New drugs a great threat say prosecutors

Ke Jiayun
Last year prosecutors in Shanghai's Xuhui District charged 65 people in 56 cases related to new drugs, accounting for 42 percent of all drug-related cases.
Ke Jiayun

New types of drugs in the form of sleeping pills and stimulants have become a great threat to society, prosecutors in Xuhui District said on Wednesday, ahead of Friday’s International Day Against Drug Abuse and Illicit Trafficking.

Last year the district’s procuratorate charged 65 people in 56 cases related to new drugs, accounting for 42 percent of all drug-related cases.

To prevent such drugs circulating on online markets, prosecutors said they will call on e-commerce platforms and logistics companies to enhance supervision.

In one of last year’s cases, a dealer hid drugs inside stuffed panda toys before mailing them to a customer, thus evading the deliver company's checks.

The customer was caught by police when he was trying to sell the methamphetamine that had been hidden inside.

In another case, the seller of drug called rhino sent the buyer a link to shampoo on e-commerce platform for payment.

Hong Ping, a prosecutor, told Shanghai Daily the procuratorate had suggested these platforms and companies give stricter checks on products which could be used to conceal drugs.

"The express companies promised to pay attention to this issue but there's truly a problem that it will cost them a lot on labor and expense.
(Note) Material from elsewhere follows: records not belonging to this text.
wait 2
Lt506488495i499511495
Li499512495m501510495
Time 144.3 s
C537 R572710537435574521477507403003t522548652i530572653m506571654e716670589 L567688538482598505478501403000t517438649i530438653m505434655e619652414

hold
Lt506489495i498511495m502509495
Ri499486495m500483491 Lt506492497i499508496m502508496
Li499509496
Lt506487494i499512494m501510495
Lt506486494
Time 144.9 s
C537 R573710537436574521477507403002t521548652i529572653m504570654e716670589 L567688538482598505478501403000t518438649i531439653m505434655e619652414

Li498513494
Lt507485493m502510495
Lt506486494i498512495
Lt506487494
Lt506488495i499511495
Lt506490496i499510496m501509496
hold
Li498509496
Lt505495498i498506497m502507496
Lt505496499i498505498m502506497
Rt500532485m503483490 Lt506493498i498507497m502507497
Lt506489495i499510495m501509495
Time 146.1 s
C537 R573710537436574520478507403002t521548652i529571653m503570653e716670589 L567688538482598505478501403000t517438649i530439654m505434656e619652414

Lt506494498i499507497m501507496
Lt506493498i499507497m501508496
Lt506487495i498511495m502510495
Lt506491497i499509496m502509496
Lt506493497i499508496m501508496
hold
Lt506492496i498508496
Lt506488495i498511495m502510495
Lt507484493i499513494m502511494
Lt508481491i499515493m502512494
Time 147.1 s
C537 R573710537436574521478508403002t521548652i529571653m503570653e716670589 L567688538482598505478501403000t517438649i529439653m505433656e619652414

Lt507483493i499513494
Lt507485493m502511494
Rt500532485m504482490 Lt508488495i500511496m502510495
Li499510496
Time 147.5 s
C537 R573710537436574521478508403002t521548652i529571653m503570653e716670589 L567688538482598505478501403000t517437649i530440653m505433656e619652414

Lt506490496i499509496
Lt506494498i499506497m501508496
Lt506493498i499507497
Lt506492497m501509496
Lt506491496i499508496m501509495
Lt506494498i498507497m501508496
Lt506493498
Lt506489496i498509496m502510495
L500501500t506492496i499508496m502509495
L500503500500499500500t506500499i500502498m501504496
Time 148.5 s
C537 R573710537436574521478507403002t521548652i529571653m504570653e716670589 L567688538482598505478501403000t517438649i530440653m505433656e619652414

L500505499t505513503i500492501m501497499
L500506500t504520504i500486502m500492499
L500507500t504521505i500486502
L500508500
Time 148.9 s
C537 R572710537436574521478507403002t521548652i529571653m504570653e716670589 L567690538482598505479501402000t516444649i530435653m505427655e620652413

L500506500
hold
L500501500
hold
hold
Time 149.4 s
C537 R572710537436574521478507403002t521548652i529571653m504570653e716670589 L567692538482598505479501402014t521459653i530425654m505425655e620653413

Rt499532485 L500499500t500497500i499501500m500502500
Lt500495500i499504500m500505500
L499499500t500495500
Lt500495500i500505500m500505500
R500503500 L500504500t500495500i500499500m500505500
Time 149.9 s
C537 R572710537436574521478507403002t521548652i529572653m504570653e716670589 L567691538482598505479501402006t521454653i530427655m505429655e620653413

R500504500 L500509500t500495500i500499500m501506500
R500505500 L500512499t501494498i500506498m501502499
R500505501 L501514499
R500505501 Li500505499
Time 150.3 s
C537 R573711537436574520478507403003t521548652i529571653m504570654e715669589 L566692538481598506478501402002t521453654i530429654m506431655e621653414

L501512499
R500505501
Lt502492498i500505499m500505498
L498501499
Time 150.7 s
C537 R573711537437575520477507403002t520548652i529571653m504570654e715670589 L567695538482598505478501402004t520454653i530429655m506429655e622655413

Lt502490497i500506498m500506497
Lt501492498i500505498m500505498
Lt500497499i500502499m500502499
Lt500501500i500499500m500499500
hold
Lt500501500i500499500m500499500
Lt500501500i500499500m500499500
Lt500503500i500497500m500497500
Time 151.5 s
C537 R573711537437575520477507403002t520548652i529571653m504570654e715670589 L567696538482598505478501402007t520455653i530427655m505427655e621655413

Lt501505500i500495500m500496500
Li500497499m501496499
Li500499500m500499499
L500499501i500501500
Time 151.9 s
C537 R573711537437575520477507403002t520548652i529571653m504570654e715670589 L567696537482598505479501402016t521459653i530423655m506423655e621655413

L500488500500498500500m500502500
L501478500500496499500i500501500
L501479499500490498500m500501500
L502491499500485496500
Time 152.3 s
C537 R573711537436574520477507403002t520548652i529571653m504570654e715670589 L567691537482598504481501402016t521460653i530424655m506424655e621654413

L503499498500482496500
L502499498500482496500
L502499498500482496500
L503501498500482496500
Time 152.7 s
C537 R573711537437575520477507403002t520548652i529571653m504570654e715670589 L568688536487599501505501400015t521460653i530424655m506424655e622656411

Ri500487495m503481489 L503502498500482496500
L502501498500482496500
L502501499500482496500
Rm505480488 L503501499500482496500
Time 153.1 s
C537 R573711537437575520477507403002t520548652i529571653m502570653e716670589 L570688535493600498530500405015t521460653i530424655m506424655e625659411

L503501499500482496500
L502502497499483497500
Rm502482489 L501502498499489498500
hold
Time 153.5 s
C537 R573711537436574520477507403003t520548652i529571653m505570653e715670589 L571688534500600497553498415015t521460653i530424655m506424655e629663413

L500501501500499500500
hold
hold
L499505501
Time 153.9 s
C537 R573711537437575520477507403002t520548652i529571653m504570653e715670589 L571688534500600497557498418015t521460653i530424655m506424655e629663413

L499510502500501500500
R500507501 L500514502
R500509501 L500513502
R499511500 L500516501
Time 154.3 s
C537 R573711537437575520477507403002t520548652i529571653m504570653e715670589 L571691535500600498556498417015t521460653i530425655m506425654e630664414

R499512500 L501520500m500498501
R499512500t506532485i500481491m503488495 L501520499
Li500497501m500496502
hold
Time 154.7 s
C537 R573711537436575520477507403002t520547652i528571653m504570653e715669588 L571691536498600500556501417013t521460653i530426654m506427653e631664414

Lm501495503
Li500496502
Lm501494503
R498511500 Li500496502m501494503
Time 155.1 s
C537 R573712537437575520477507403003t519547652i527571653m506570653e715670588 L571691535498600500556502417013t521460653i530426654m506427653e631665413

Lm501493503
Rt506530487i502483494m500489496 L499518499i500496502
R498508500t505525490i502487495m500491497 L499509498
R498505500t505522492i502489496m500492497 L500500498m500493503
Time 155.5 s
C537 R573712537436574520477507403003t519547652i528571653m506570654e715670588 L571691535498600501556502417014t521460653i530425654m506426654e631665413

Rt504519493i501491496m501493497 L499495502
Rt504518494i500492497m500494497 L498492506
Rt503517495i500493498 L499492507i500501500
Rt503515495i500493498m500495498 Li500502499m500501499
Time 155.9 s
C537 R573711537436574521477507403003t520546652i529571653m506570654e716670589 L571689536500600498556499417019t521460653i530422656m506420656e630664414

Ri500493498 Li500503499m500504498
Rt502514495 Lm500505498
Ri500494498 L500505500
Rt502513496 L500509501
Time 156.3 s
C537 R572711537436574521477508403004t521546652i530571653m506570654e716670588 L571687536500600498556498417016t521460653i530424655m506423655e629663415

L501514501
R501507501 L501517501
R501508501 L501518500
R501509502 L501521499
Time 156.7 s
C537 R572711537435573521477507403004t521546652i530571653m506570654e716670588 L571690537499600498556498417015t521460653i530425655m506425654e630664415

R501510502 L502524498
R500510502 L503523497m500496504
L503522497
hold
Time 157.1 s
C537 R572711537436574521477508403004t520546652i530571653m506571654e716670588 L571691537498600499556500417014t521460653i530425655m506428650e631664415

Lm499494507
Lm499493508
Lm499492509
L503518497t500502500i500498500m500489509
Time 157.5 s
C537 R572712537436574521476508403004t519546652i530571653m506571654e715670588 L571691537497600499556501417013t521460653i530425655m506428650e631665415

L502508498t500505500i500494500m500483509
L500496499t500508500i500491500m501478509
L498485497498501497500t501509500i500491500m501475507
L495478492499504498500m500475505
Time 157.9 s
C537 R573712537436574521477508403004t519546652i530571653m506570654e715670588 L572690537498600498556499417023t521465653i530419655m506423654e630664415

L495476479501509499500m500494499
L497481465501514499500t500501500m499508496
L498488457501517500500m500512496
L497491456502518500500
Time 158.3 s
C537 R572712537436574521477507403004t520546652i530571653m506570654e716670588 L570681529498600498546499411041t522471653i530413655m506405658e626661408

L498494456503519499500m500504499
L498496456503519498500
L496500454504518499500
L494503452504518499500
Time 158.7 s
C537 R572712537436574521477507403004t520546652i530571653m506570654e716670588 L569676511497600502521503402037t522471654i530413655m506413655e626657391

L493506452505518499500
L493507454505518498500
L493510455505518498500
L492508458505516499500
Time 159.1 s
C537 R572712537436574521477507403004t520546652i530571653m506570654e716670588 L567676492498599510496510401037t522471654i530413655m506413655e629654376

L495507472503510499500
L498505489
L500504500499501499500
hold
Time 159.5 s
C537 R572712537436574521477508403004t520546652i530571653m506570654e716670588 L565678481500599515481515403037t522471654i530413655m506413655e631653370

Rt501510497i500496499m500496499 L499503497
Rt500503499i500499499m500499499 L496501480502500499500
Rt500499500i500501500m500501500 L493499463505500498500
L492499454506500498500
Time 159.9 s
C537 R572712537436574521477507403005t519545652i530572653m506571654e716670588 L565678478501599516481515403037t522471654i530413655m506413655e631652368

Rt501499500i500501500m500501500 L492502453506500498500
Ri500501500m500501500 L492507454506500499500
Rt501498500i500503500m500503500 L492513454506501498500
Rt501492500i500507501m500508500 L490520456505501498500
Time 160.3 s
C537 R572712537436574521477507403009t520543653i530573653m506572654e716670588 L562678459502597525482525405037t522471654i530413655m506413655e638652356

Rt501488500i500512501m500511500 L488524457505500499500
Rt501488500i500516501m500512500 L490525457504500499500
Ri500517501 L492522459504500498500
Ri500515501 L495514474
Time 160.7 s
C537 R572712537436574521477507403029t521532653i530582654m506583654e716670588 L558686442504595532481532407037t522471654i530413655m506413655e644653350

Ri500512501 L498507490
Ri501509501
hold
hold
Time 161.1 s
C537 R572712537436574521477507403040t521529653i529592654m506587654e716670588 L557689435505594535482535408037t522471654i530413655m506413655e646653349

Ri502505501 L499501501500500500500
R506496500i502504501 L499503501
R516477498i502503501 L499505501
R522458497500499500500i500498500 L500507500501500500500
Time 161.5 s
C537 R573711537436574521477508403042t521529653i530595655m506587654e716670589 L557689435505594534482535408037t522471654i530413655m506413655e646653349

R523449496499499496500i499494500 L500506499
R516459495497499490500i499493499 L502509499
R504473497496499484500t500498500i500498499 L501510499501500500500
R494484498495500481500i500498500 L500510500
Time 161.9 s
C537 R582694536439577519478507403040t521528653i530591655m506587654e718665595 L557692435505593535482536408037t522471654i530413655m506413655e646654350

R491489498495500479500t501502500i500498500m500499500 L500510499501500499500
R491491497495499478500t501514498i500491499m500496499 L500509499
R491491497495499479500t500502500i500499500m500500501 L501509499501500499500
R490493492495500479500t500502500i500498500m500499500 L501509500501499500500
So now we are working together to sort it out."

Recently, local procuratorates charged nearly 100 people in 71 drug-related cases. The amount of drugs involved in these cases reached some 130 kilograms.

The Shanghai People's Procuratorate said local prosecutors had seen a downward trend in the past three years but new problems had emerged. For example, some psychotropic drugs were disguised as diet or sleeping pills for sale on WeChat or e-commerce platforms, which could cause young people suffering obesity or insomnia to become victims of such drugs.

New drugs a great threat say prosecutors
Ti Gong

Stuffed panda toys were used to conceal drugs in one deal intercepted by police.